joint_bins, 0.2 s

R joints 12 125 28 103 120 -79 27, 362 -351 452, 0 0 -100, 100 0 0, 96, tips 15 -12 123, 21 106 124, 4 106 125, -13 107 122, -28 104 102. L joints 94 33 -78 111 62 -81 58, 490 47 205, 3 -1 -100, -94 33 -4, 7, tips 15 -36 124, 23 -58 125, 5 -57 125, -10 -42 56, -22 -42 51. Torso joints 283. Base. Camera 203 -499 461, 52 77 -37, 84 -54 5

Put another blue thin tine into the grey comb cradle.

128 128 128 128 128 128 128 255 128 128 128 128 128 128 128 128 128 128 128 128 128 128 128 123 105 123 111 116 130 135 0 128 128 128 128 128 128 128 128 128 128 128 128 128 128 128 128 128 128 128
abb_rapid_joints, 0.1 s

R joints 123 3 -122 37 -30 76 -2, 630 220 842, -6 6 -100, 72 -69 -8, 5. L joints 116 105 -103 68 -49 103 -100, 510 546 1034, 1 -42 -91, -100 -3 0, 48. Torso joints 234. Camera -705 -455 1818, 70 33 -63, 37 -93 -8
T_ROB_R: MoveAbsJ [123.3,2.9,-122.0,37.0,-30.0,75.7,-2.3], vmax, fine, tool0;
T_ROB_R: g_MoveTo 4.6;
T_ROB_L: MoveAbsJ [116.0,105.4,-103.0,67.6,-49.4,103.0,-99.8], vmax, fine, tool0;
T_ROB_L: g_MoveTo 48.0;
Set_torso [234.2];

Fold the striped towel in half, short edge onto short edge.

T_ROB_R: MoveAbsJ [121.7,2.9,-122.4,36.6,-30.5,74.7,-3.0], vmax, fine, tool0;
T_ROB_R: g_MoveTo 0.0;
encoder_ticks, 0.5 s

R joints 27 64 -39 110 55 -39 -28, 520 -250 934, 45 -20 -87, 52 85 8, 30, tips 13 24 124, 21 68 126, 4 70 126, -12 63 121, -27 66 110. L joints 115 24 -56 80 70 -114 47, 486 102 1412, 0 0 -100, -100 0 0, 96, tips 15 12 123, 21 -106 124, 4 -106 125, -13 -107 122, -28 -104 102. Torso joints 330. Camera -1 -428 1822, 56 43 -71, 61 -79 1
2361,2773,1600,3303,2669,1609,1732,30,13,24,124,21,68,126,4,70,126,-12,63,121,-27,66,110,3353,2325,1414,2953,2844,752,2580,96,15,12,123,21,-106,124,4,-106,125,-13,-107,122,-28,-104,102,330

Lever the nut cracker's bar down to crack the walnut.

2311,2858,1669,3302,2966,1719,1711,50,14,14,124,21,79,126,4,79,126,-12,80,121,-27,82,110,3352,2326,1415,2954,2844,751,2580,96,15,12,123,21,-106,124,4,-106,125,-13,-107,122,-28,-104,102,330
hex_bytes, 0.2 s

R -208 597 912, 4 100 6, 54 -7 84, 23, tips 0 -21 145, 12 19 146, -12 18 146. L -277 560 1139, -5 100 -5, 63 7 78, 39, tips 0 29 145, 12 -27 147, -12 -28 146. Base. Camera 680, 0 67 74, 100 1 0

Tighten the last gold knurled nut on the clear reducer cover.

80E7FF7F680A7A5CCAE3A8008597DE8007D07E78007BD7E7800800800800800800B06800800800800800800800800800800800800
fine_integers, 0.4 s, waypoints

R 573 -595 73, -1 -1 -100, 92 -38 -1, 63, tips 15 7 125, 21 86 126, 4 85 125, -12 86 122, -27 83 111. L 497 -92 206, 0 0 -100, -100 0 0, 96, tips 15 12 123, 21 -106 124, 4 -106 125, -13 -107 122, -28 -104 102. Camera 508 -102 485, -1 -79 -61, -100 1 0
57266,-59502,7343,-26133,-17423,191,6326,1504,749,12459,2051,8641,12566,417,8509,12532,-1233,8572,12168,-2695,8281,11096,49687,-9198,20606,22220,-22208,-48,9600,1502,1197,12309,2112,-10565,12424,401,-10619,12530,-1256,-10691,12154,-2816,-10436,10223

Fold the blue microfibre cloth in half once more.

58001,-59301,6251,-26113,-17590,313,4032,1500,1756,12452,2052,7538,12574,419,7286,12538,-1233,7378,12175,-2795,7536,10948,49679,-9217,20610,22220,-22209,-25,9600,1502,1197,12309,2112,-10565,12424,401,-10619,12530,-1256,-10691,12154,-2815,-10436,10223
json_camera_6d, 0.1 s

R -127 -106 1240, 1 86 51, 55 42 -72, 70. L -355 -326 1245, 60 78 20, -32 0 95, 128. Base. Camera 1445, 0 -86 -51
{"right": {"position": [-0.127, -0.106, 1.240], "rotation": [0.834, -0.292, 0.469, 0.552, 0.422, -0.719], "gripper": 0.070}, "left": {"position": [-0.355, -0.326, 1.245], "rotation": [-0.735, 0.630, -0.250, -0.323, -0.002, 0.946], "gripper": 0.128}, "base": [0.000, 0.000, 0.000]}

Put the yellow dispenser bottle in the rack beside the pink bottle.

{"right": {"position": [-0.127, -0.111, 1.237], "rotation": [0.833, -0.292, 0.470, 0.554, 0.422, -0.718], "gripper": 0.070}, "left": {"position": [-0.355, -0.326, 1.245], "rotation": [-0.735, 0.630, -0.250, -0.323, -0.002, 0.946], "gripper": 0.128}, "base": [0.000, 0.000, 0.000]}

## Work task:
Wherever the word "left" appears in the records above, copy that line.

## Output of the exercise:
{"right": {"position": [-0.127, -0.106, 1.240], "rotation": [0.834, -0.292, 0.469, 0.552, 0.422, -0.719], "gripper": 0.070}, "left": {"position": [-0.355, -0.326, 1.245], "rotation": [-0.735, 0.630, -0.250, -0.323, -0.002, 0.946], "gripper": 0.128}, "base": [0.000, 0.000, 0.000]}
{"right": {"position": [-0.127, -0.111, 1.237], "rotation": [0.833, -0.292, 0.470, 0.554, 0.422, -0.718], "gripper": 0.070}, "left": {"position": [-0.355, -0.326, 1.245], "rotation": [-0.735, 0.630, -0.250, -0.323, -0.002, 0.946], "gripper": 0.128}, "base": [0.000, 0.000, 0.000]}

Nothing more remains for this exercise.